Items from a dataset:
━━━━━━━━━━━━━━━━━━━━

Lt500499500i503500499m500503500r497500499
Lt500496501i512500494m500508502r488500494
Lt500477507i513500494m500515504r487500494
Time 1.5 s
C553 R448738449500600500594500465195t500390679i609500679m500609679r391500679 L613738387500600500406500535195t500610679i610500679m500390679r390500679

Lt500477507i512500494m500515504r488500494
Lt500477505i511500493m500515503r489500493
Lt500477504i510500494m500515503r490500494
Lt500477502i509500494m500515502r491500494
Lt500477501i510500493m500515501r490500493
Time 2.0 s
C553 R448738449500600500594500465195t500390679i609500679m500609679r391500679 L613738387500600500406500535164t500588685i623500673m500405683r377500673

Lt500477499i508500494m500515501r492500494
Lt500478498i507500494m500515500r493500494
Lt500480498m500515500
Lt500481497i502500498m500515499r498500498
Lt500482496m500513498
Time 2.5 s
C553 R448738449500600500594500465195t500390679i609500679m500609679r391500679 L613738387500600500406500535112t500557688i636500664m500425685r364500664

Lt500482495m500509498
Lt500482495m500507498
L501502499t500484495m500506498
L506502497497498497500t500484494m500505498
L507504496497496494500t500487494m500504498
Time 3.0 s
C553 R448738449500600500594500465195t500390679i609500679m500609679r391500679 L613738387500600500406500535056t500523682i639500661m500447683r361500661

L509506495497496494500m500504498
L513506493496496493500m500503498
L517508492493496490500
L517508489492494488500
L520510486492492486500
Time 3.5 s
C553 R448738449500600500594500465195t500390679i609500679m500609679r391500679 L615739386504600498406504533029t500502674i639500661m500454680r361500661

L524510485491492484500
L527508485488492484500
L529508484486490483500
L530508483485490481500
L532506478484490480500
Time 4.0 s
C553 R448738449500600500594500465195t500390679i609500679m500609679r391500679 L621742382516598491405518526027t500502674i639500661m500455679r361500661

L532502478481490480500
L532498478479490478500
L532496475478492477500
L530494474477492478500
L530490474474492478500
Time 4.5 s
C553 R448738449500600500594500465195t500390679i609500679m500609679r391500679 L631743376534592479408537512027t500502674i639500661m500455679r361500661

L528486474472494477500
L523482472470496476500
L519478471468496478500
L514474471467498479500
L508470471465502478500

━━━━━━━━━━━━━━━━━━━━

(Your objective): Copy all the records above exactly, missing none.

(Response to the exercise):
Lt500499500i503500499m500503500r497500499
Lt500496501i512500494m500508502r488500494
Lt500477507i513500494m500515504r487500494
Time 1.5 s
C553 R448738449500600500594500465195t500390679i609500679m500609679r391500679 L613738387500600500406500535195t500610679i610500679m500390679r390500679

Lt500477507i512500494m500515504r488500494
Lt500477505i511500493m500515503r489500493
Lt500477504i510500494m500515503r490500494
Lt500477502i509500494m500515502r491500494
Lt500477501i510500493m500515501r490500493
Time 2.0 s
C553 R448738449500600500594500465195t500390679i609500679m500609679r391500679 L613738387500600500406500535164t500588685i623500673m500405683r377500673

Lt500477499i508500494m500515501r492500494
Lt500478498i507500494m500515500r493500494
Lt500480498m500515500
Lt500481497i502500498m500515499r498500498
Lt500482496m500513498
Time 2.5 s
C553 R448738449500600500594500465195t500390679i609500679m500609679r391500679 L613738387500600500406500535112t500557688i636500664m500425685r364500664

Lt500482495m500509498
Lt500482495m500507498
L501502499t500484495m500506498
L506502497497498497500t500484494m500505498
L507504496497496494500t500487494m500504498
Time 3.0 s
C553 R448738449500600500594500465195t500390679i609500679m500609679r391500679 L613738387500600500406500535056t500523682i639500661m500447683r361500661

L509506495497496494500m500504498
L513506493496496493500m500503498
L517508492493496490500
L517508489492494488500
L520510486492492486500
Time 3.5 s
C553 R448738449500600500594500465195t500390679i609500679m500609679r391500679 L615739386504600498406504533029t500502674i639500661m500454680r361500661

L524510485491492484500
L527508485488492484500
L529508484486490483500
L530508483485490481500
L532506478484490480500
Time 4.0 s
C553 R448738449500600500594500465195t500390679i609500679m500609679r391500679 L621742382516598491405518526027t500502674i639500661m500455679r361500661

L532502478481490480500
L532498478479490478500
L532496475478492477500
L530494474477492478500
L530490474474492478500
Time 4.5 s
C553 R448738449500600500594500465195t500390679i609500679m500609679r391500679 L631743376534592479408537512027t500502674i639500661m500455679r361500661

L528486474472494477500
L523482472470496476500
L519478471468496478500
L514474471467498479500
L508470471465502478500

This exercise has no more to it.